The disciple of revenge is a creature who is ready to perish in order to reincarnate as the atrocious nightmare people refer to as vengeance.

2

He dispatched slaves to bring back sorcerers accompanying caravans heading to the north and soothsayers returning from trips to the east, west, or south. He closeted himself for long periods with these men and conversed with them at length before he headed out to the crowd with the lethal amulet that wiped out women, baffled sages, shook husbands, and turned the life of the oasis into a continual funeral. A day did not pass without men carrying on their shoulders a litter of poles on which the corpse of a woman lay. They would take her to a burial site on which they piled the stones of a mausoleum.

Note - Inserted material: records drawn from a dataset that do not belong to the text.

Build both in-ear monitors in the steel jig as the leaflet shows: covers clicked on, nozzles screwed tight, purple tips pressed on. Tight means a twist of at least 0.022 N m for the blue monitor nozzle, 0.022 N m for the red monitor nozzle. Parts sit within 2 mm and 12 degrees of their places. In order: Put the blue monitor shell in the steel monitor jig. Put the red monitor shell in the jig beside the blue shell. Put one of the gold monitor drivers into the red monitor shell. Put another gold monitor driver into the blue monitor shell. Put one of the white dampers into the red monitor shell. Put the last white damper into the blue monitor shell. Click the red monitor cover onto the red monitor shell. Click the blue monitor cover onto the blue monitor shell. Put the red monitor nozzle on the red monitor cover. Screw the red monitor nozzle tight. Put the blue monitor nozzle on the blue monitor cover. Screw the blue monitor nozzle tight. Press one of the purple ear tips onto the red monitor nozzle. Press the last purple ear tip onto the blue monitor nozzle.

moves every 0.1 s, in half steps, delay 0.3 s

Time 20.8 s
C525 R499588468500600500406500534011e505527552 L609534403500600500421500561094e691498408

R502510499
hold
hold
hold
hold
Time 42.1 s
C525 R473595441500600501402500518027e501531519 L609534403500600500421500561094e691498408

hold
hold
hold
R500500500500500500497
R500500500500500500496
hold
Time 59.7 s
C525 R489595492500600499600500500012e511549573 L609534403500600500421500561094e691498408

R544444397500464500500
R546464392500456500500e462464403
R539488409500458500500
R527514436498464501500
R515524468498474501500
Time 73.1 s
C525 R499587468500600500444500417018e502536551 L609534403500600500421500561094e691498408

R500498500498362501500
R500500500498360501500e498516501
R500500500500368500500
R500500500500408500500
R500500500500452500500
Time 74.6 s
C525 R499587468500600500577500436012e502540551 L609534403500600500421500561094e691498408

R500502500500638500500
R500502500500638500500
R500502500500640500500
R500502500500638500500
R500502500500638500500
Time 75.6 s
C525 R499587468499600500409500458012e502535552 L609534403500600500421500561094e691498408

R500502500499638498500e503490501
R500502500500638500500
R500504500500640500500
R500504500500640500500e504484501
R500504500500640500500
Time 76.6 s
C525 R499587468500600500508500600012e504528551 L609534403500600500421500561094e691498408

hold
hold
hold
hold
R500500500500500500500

Children became motherless orphans, men married to the most captivating brides became widowers, and fathers grieved for beloved daughters. Then the oasis experienced chaos because of the calamity’s terror, and people investigated the secret of the epidemic in every nook and cranny, consulting sorcerers, diviners, and novice masters. They intercepted passing caravans to debate with travelers, wayfarers, and merchants who might have encountered a comparable epidemic during their unending travels — or who might have heard one day about a tribe afflicted in a similar fashion. But these people in transit and merchants declared that they knew of no epidemic that discriminated between men and women. In the history of the entire desert, they had never heard of a plague that afflicted beautiful women but spared the camel corps. They were unanimous in saying that the matter doubtless concealed an ignoble secret and that the citizens really ought to launch an investigation into the conspiracy, because an affair that the Spirit World did not establish in the ancient Law must be attributable to human volition.

In the early days, doubts hovered around the hero, and accusations — which directed fingers of blame at him alone — lolled on people’s tongues. The demise of his wife, however, quelled that rumor and dispelled suspicions about him.